The physical training was the hardest thing Ash had ever done. The first time he threw up from exhaustion he froze in shock. Serena told him to keep running but Ash didn't listen. Brawly shoved Ash in the back, then crushed Ash's hand under his boot.

"If you stop training, you'd better be dead or unconscious," Brawly shouted. That was the closest Ash had come to quitting.

Ash was getting used to life in hell. He counted twelve scabs and twenty-six bruises on his body. That didn't include places he couldn't see. He showered twice a day, but he never had time to scrub the filth from difficult spots like nails or ears. His hair felt like straw, and grit sprayed out if he ran his hand through it, even if he'd just washed. If he got a chance for a haircut he was having the lot chopped off.

The worst part about training wasn't exhaustion, it was always being cold. Ash slept under a wafer-thin blanket in an unheated room. In the morning the floor was like ice on your soles.

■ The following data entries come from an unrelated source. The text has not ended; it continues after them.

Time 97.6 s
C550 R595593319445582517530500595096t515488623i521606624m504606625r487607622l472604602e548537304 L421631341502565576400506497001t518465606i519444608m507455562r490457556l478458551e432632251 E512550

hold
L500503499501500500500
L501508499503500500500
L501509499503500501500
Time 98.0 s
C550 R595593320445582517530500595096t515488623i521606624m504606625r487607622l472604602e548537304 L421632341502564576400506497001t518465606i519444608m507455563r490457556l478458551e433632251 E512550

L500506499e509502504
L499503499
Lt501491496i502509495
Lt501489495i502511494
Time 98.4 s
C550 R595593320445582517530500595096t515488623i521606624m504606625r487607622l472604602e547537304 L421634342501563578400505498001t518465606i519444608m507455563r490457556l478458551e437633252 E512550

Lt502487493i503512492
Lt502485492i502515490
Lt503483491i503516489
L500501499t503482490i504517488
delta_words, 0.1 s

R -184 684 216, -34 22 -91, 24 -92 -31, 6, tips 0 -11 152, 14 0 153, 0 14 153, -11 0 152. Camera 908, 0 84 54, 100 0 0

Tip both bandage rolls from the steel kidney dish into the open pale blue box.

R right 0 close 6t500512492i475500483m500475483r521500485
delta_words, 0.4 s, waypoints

The instructors forced everyone under a freezing shower. Breakfast was always cereal and cold juice. Clothes never dried, they were damp and stiff as soon as you put them on. Not that it mattered for long. After five minutes on the assault course you were drenched in icy water and mud that crept down your trousers and kept you soggy for the rest of the day.

The trainees only felt tiny hints of warmth and each was bliss. Hot drinks at lunchtime, the warm evening shower and meal. If you were lucky you got an injury serious enough for a visit to the medical centre but not so bad you were thrown off the course. Then you got to wait for the nurse in a room kept at 22°C with a coffee machine and chocolate digestives, which you could dunk in your coffee and eat soggy and warm. Clemont and Brendan got these golden injuries; Ash could only dream.

The five hours of lessons sandwiched between physical training were the easiest part of the day. Weaponry was coolest. Shooting was only part of it. Ash now knew how to strip and clean a gun, how to defuse a bullet so it doesn't go off, how to put a gun back together wrong so it jams. Even how to take a bullet apart so that it explodes inside the chamber and blows away the finger on the trigger. They were starting knives in the next lesson.

Espionage was all about gadgets. Electronic listening devices, computer hacking, lock picking, cameras, photocopiers. Nothing as fancy as you see in the movies. Mrs Flagg, the ex-KGB (Russian version of MI5) espionage teacher, always stood in the unheated classroom wearing fur-lined boots, a fur coat, hat and scarf while the trainees shivered in damp T-shirts. Occasionally she would bang her gloved hands together and moan about the cold not doing her varicose veins any good.